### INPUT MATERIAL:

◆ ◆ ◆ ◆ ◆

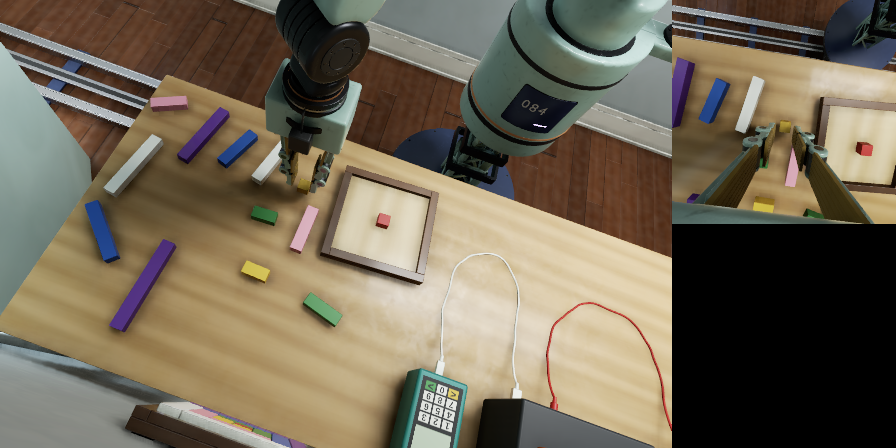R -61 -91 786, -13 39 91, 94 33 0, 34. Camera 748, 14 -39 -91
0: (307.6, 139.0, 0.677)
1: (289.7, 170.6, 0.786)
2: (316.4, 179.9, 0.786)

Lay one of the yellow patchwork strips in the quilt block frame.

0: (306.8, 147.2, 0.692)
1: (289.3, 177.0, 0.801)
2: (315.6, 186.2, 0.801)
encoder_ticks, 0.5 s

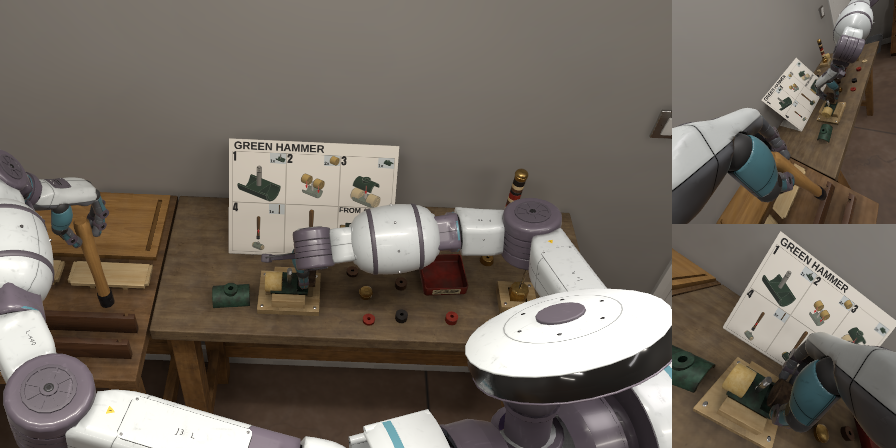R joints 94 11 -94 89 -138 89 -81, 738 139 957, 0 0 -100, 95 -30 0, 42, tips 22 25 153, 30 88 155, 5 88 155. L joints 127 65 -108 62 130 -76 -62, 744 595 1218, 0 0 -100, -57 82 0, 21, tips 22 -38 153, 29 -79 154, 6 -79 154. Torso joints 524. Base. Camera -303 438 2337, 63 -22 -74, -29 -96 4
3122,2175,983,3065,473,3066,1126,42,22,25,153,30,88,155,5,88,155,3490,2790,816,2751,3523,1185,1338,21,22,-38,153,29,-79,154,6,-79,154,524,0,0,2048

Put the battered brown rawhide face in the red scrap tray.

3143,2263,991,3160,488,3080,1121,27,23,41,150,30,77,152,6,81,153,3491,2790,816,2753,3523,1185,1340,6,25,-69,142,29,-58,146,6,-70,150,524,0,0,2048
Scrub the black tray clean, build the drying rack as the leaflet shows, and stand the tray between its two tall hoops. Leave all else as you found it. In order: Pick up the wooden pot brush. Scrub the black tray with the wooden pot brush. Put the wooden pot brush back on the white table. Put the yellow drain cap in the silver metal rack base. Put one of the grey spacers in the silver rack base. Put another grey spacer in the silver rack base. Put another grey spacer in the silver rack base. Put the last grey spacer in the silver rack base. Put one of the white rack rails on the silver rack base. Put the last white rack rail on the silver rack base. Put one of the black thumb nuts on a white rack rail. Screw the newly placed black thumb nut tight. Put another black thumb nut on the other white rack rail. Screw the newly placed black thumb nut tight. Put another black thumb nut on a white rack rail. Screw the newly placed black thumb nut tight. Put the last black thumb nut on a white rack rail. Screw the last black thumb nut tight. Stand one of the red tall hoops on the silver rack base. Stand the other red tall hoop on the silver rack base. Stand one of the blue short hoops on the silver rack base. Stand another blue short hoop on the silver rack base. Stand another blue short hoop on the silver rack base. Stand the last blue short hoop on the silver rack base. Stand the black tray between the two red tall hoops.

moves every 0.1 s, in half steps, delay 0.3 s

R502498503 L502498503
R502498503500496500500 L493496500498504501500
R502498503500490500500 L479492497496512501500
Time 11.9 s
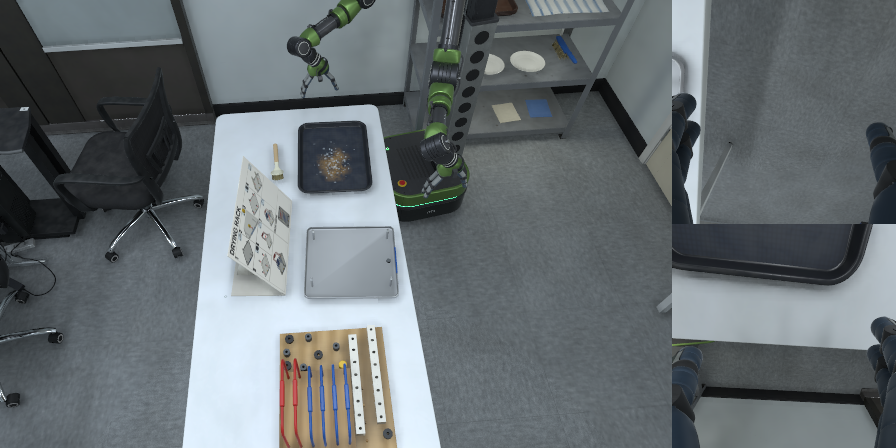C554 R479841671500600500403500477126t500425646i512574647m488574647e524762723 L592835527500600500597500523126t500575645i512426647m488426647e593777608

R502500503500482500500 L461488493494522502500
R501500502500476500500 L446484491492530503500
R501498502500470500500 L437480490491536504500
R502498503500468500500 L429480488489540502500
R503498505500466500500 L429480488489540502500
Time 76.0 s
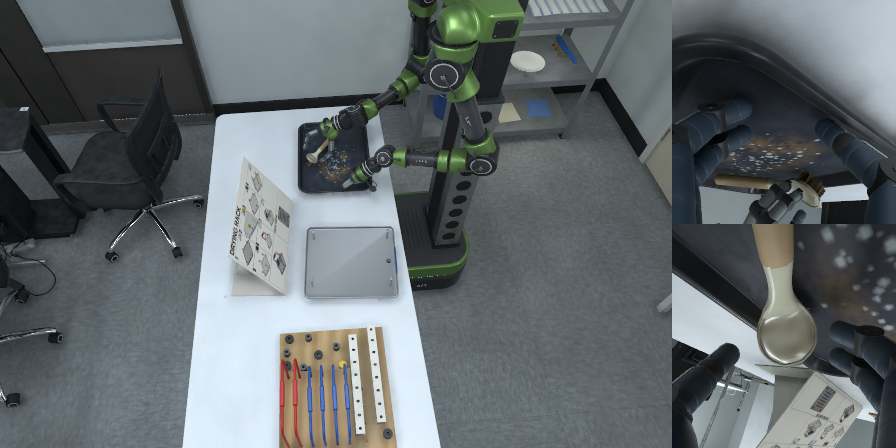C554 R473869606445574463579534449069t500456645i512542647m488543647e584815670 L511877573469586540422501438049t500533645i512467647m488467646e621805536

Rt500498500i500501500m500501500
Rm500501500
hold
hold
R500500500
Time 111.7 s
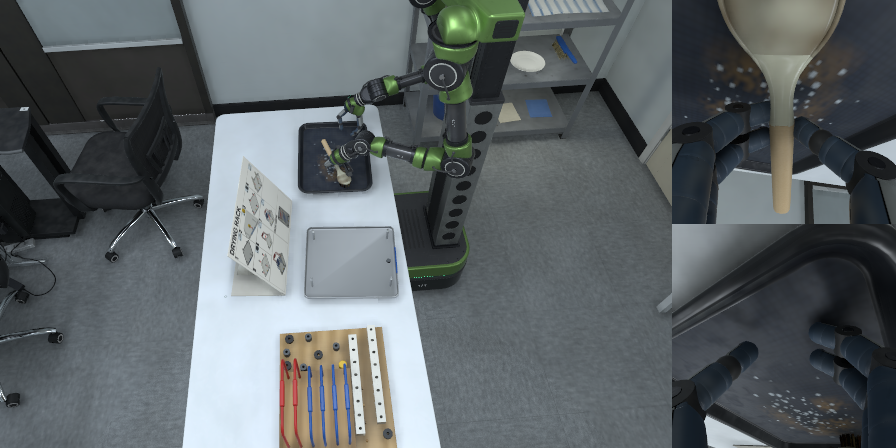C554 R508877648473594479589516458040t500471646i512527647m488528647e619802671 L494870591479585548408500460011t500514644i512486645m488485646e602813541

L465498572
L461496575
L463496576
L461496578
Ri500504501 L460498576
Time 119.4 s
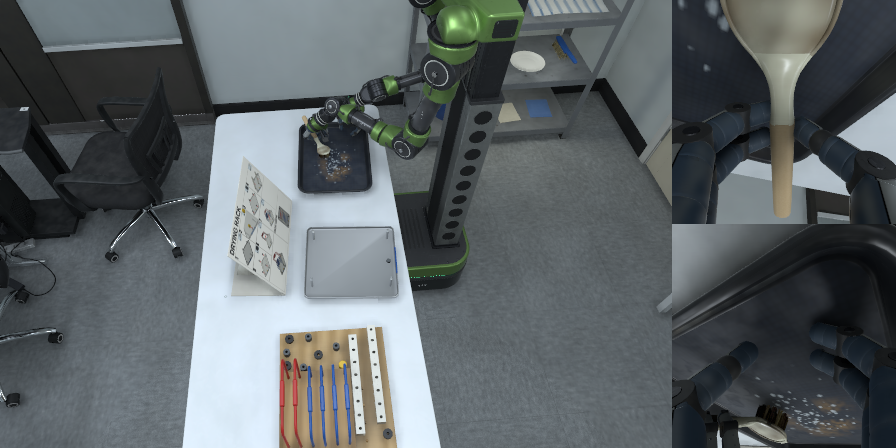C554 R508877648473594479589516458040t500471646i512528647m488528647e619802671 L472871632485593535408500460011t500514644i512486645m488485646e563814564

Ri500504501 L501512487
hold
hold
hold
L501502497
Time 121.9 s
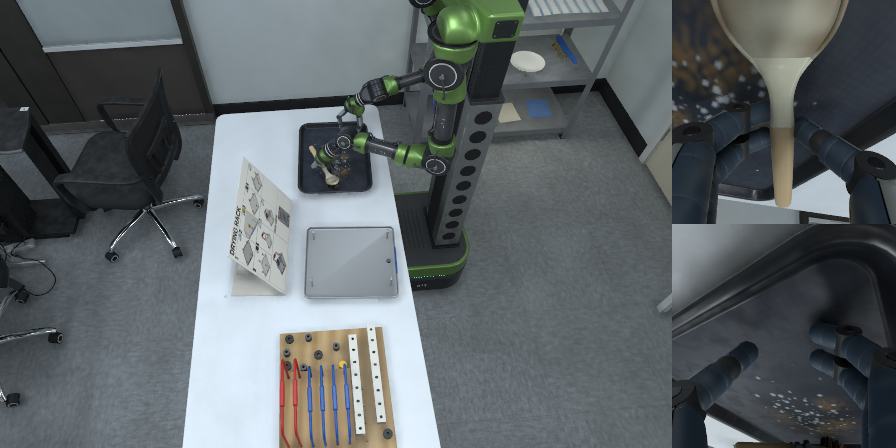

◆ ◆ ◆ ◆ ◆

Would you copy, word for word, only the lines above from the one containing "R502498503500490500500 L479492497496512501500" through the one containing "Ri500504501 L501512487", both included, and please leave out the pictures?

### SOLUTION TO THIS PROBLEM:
R502498503500490500500 L479492497496512501500
Time 11.9 s
C554 R479841671500600500403500477126t500425646i512574647m488574647e524762723 L592835527500600500597500523126t500575645i512426647m488426647e593777608

R502500503500482500500 L461488493494522502500
R501500502500476500500 L446484491492530503500
R501498502500470500500 L437480490491536504500
R502498503500468500500 L429480488489540502500
R503498505500466500500 L429480488489540502500
Time 76.0 s
C554 R473869606445574463579534449069t500456645i512542647m488543647e584815670 L511877573469586540422501438049t500533645i512467647m488467646e621805536

Rt500498500i500501500m500501500
Rm500501500
hold
hold
R500500500
Time 111.7 s
C554 R508877648473594479589516458040t500471646i512527647m488528647e619802671 L494870591479585548408500460011t500514644i512486645m488485646e602813541

L465498572
L461496575
L463496576
L461496578
Ri500504501 L460498576
Time 119.4 s
C554 R508877648473594479589516458040t500471646i512528647m488528647e619802671 L472871632485593535408500460011t500514644i512486645m488485646e563814564

Ri500504501 L501512487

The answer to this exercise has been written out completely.